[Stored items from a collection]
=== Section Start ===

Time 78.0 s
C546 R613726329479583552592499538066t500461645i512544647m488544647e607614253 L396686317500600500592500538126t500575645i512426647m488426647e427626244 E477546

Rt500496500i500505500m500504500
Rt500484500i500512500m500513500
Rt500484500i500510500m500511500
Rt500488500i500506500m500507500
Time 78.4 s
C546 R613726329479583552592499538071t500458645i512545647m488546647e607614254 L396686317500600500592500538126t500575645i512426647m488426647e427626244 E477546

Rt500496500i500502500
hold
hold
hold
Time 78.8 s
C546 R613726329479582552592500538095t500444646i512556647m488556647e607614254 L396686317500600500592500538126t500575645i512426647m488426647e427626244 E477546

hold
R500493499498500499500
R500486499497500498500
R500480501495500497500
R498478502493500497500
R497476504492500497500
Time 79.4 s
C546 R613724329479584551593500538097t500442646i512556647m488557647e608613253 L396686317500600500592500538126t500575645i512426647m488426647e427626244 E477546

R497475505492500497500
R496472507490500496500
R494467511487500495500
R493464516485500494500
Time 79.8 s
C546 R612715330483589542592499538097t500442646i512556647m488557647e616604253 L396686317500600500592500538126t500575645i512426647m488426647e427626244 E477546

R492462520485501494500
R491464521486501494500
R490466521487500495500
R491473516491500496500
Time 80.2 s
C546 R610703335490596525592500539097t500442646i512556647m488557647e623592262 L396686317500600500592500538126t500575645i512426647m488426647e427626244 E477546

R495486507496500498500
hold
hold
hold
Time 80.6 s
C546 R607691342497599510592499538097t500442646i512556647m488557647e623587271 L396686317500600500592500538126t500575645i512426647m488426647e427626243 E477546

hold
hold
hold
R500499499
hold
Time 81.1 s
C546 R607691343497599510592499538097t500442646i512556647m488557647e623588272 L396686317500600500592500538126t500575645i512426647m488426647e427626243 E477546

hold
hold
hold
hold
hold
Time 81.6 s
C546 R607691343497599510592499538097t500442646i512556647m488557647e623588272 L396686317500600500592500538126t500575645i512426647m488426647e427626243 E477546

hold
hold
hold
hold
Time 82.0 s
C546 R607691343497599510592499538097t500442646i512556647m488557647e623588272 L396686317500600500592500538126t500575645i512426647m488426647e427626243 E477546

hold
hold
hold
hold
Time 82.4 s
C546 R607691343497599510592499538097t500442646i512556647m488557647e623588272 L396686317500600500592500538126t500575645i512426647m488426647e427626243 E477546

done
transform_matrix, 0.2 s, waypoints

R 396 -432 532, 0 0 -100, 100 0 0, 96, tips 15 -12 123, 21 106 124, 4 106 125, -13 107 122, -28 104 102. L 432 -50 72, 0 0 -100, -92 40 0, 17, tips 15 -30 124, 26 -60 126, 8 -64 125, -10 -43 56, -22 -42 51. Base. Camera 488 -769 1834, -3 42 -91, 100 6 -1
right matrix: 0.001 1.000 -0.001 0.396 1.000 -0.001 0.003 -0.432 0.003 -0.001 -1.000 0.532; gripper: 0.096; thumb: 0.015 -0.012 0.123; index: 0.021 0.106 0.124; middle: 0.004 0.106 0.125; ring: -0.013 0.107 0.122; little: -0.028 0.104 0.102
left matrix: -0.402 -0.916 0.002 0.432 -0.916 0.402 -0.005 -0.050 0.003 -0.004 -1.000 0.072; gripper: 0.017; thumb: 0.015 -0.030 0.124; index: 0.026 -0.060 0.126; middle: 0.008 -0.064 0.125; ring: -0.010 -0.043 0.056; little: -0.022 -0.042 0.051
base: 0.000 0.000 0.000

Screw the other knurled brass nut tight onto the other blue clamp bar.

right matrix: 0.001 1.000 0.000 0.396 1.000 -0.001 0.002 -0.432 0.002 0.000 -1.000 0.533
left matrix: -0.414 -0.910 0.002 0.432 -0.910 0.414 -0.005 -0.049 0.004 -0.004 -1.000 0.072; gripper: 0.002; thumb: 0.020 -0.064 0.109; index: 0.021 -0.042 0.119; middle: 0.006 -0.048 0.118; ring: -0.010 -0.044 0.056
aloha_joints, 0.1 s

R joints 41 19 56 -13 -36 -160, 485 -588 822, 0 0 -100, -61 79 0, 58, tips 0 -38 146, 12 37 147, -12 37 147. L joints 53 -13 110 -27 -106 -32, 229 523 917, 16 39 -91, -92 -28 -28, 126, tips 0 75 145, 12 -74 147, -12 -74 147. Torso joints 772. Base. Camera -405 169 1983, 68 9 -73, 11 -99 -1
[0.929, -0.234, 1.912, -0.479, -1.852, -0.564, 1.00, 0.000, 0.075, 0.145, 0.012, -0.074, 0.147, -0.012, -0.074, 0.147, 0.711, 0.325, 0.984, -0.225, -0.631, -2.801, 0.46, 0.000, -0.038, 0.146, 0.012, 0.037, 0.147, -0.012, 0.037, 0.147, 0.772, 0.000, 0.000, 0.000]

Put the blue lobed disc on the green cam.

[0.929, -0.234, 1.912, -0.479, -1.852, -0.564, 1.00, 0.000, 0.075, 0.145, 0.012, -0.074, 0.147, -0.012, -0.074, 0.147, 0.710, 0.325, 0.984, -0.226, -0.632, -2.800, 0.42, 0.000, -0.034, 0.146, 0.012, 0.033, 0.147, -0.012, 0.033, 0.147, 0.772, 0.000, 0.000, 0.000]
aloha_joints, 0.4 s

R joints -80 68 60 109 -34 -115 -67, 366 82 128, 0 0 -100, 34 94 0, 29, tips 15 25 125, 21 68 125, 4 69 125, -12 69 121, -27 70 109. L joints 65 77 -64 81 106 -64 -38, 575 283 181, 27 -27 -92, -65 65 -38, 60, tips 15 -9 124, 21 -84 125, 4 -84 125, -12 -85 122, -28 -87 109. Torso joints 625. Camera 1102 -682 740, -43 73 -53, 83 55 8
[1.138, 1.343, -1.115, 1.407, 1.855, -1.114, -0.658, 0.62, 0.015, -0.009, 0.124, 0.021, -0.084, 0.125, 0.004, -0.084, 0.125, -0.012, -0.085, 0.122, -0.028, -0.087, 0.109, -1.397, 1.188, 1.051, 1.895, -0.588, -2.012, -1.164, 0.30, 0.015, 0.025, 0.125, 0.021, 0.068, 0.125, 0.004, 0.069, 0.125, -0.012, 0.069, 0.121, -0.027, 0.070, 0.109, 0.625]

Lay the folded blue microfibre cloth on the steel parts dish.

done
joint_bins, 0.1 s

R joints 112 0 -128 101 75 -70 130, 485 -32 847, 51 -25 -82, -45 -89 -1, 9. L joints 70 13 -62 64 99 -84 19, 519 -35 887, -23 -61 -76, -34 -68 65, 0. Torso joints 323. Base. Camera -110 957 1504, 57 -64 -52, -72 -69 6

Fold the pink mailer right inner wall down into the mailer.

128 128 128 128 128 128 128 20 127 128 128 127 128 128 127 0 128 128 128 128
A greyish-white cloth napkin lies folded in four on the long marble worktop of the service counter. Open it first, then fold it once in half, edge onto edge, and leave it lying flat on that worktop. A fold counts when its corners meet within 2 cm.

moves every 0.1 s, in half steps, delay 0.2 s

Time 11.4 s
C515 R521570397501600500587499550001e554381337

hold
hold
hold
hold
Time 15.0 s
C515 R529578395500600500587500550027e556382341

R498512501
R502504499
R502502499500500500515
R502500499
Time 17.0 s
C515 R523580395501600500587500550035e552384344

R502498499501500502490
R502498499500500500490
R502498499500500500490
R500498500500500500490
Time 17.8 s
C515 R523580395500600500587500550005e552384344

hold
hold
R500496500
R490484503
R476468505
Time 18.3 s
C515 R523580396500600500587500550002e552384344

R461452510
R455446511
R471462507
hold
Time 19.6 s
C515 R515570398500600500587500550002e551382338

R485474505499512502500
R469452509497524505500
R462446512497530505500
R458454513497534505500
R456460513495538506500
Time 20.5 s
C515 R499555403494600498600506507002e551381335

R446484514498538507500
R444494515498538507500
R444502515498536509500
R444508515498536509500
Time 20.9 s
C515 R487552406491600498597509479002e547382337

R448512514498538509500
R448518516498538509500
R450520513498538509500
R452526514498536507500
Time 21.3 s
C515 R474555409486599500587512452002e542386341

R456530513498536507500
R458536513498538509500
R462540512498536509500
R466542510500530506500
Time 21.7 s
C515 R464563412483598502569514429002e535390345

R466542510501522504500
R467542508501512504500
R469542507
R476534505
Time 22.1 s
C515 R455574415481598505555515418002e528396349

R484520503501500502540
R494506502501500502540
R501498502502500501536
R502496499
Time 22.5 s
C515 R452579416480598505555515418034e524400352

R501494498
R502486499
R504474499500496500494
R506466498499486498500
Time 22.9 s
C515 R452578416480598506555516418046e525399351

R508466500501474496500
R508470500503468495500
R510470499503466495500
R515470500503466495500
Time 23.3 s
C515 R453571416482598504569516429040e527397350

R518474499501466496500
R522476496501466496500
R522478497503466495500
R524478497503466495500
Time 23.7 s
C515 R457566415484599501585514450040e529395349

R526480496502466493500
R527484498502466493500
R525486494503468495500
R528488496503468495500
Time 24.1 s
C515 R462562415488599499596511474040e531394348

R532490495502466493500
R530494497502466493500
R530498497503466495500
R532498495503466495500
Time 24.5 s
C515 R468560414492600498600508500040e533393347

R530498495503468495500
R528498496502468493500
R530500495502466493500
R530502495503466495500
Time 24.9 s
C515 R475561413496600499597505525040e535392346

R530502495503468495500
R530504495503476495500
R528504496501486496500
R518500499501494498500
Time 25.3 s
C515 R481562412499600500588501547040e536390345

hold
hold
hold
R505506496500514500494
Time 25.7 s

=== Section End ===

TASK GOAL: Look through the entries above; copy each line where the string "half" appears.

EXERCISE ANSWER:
A greyish-white cloth napkin lies folded in four on the long marble worktop of the service counter. Open it first, then fold it once in half, edge onto edge, and leave it lying flat on that worktop. A fold counts when its corners meet within 2 cm.
moves every 0.1 s, in half steps, delay 0.2 s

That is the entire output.